Our in vivo validation in a murine ALD model corroborates the directionality of our human genetic findings. The observed upregulation of TREML2 and MMP12 alongside the downregulation of PLA2R1 and MAX in the livers of alcohol-fed mice provides a powerful biological link between the genetically predicted risk and the actual molecular response to alcohol exposure. This convergence of evidence from human genetics and animal models strongly supports the clinical relevance of these four proteins. This hepatocyte-myeloid cell crosstalk is a recognized driver of ALD, where damaged hepatocytes release signals that recruit and activate immune cells, which in turn exacerbate hepatocyte injury, potentially contributing to subsequent fibrogenesis if injury persists. Our results provide specific, causally-validated molecular players within this pathological loop.

Our single-cell analysis unexpectedly revealed elevated MAX expression in a subset of hepatic NK-T cells, a cell population with complex roles in ALD pathogenesis. NK-T cells can promote liver injury through cytotoxic granule release and IFN-γ production, but certain subsets also exhibit immunoregulatory functions that limit inflammation and fibrogenesis (4346). Specifically, type I NKT cells have been shown to exacerbate alcoholic liver injury by producing pro-inflammatory cytokines (IL-4, IL-13) and activating hepatic stellate cells, whereas certain regulatory NKT subsets can suppress HSC activation and attenuate fibrosis through IFN-γ production and direct cytotoxicity against activated HSCs (44, 47, 48). MAX, as a transcriptional regulator, may influence NK-T cell effector function by modulating metabolic programs or cytokine production. Given that our genetic evidence indicates a protective role for MAX, we speculate that high MAX expression in this NK-T subset may promote a regulatory phenotype that dampens excessive immune activation during alcohol-induced injury. Alternatively, MAX may be upregulated as a compensatory response to limit MYC-driven proliferative/metabolic signaling in activated NK-T cells. Future studies employing NK-T cell-specific MAX perturbation or high-resolution single-cell functional assays (e.g., CITE-seq combining transcriptomics with surface protein profiling) are needed to define the functional consequences of MAX expression in this lymphocyte subset and its contribution to overall ALD pathogenesis. Importantly, the protective signal we observe at the population level suggests that the net effect of MAX—integrating its functions across hepatocytes, myeloid cells, and NK-T cells—is risk-lowering.

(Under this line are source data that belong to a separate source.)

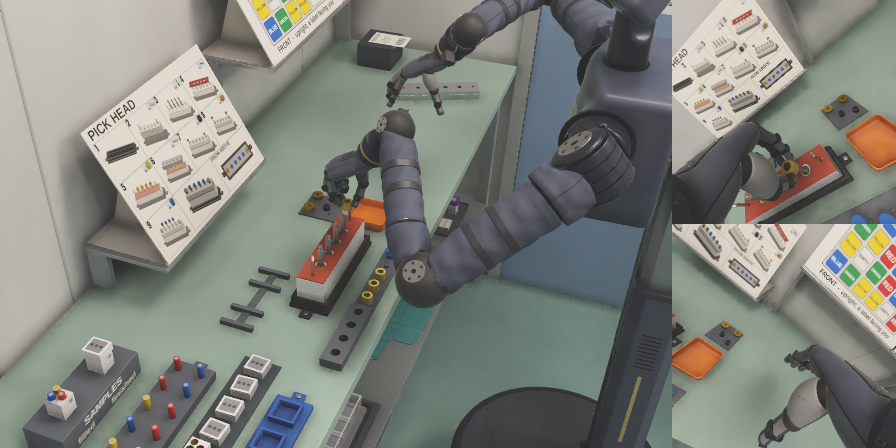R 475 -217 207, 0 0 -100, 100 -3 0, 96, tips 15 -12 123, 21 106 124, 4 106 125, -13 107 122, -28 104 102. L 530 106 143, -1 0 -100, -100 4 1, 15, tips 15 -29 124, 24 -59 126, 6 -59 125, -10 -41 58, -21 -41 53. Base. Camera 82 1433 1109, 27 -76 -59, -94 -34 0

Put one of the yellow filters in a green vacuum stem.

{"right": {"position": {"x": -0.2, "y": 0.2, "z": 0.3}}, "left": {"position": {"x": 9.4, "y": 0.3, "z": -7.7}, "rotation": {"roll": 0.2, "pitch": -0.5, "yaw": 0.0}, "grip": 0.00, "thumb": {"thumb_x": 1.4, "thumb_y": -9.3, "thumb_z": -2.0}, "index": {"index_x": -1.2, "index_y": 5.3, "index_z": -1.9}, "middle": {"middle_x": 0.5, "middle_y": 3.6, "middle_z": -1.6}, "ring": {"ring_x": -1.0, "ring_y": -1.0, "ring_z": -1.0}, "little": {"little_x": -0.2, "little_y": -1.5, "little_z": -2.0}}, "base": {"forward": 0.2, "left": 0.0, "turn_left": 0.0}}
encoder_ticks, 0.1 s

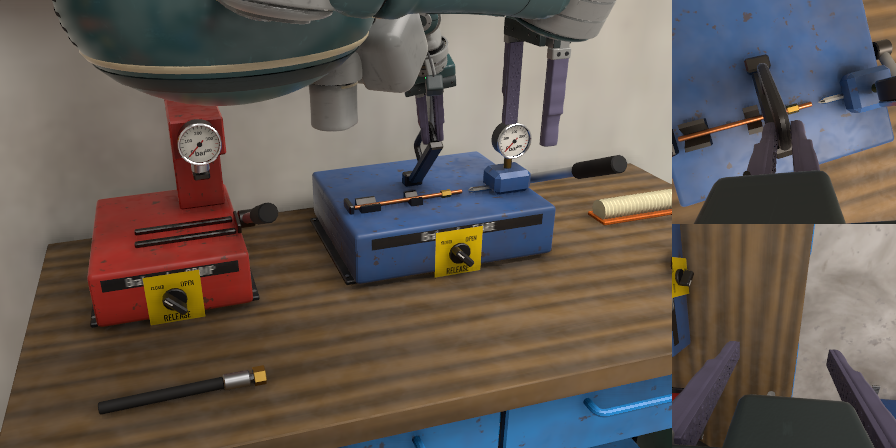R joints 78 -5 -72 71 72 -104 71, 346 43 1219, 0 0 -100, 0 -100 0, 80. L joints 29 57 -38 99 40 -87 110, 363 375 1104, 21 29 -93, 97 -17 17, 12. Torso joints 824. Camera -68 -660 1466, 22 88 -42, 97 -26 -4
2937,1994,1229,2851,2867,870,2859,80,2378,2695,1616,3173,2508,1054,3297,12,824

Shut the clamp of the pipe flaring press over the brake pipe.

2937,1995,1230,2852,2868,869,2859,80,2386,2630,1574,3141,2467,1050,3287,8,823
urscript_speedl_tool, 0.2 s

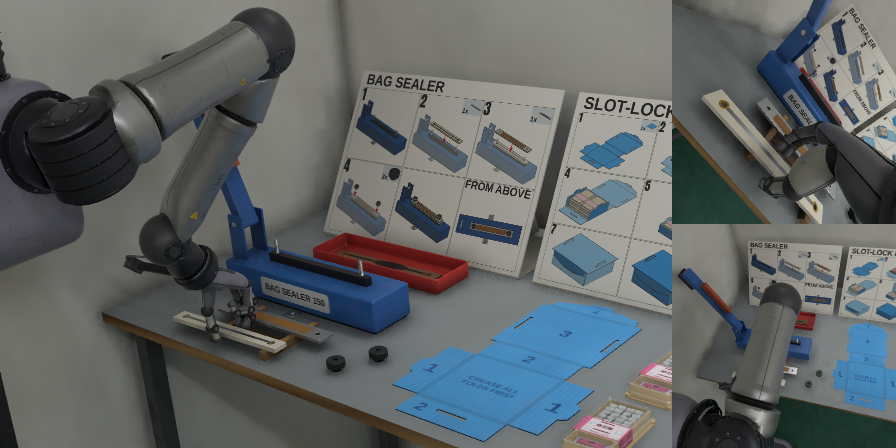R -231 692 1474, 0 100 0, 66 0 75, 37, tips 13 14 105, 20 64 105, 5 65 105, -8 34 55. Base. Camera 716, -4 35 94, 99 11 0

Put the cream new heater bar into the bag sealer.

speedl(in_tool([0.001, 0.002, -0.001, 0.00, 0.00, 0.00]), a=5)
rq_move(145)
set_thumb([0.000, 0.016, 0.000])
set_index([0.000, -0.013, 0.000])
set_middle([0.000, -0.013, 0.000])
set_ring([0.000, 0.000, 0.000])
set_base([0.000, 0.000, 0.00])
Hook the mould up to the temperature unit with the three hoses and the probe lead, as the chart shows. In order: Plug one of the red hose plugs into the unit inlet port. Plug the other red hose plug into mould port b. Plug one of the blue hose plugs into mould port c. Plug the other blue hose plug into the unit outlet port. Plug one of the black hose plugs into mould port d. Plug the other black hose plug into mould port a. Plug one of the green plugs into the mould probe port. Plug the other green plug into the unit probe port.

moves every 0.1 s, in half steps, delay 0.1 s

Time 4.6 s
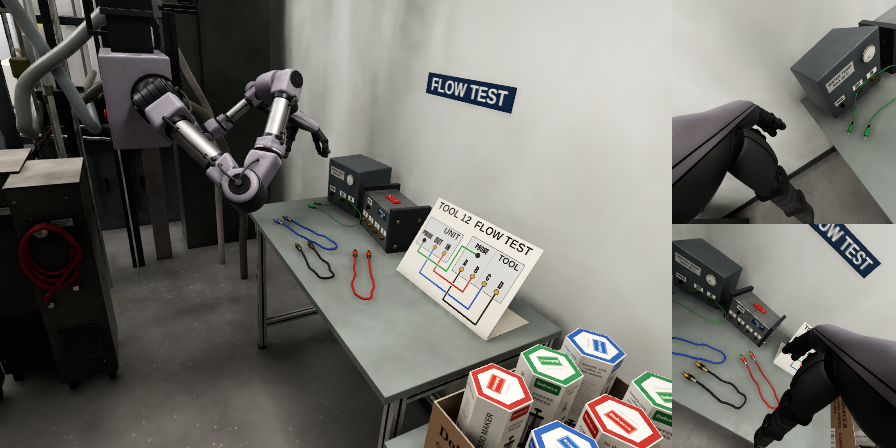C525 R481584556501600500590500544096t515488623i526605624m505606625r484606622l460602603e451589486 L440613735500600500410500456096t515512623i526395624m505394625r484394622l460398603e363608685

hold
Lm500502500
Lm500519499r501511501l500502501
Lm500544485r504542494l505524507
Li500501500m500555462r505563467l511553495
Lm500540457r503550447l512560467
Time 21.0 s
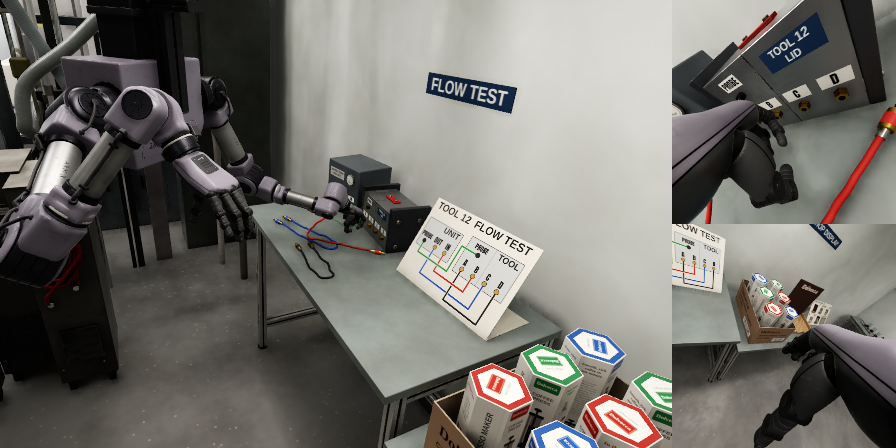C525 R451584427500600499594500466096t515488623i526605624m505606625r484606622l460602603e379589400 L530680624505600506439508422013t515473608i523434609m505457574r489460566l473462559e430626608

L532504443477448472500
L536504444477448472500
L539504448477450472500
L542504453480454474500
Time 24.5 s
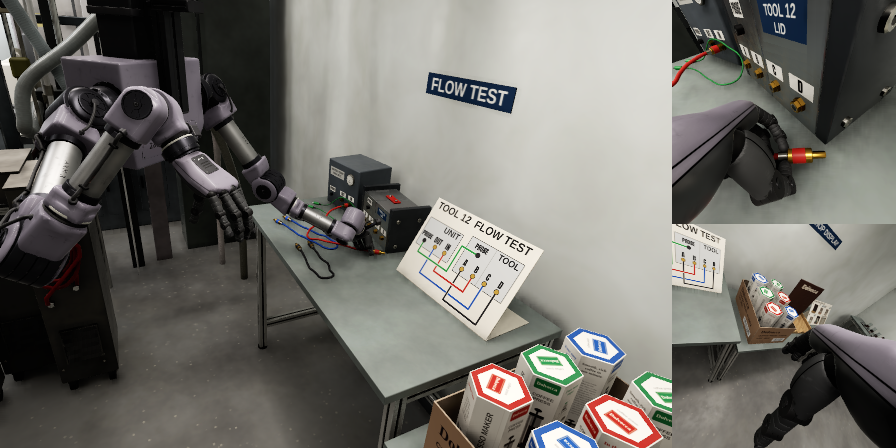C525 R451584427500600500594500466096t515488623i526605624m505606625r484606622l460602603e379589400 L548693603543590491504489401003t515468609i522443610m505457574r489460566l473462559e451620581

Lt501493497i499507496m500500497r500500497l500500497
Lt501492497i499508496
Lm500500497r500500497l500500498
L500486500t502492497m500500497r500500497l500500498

While our genetics-led approach provides high-confidence causal candidates, we acknowledge its limitations. Our study relies on pQTLs for circulating plasma proteins, and while we used scRNA-seq to infer tissue origin, the local protein concentrations within the liver microenvironment and post-translational modifications may be more directly relevant to pathophysiology. Furthermore, the Mendelian randomization framework operates on several core assumptions; although our use of SMR analysis helps mitigate horizontal pleiotropy by testing for a shared causal variant, residual or uncharacterized pleiotropic effects cannot be entirely excluded. An important limitation of our validation approach is the use of the NIAAA chronic-plus-binge ethanol feeding model, which effectively recapitulates early-stage ALD pathology—including hepatic steatosis, hepatocellular injury (elevated transaminases), and inflammatory infiltration—but does not reproduce the chronic fibrotic remodeling or cirrhotic architectural distortion observed in advanced human ALD. Finally, while our genetic and tissue-level validation data establish MAX as a causal factor in ALD protection, the precise molecular mechanisms—including potential antagonism of MYC signaling, modulation of other bHLH-Zip transcription factor networks, or cell-type-specific functions—remain to be elucidated through targeted functional studies. Future investigations employing conditional MAX knockout or overexpression models, combined with transcriptomic and chromatin profiling, will be essential to definitively establish these mechanistic details. These limitations, however, pave the way for clear future directions. The definitive test of our proposed model will require the development and analysis of cell type-specific conditional knockout mice subjected to chronic-plus-binge alcohol feeding models. Mechanistically, future studies should investigate the precise downstream signaling pathways modulated by these proteins. The prioritization of these targets via human genetics, however, represents a highly promising avenue for future ALD therapies, as such targets are known to have a significantly higher probability of success in clinical development.

Conclusion

In conclusion, this study leverages robust genetic methods to de-risk and prioritize four novel causal proteins in ALD. We propose a model where ALD risk is shaped by a balance between pro-inflammatory, matrix-remodeling activities in myeloid cells (mediated by TREML2 and MMP12) and protective, homeostatic functions in hepatocytes (mediated by PLA2R1 and MAX). These findings not only deepen our understanding of ALD pathogenesis but also present genetically validated targets for future therapeutic development.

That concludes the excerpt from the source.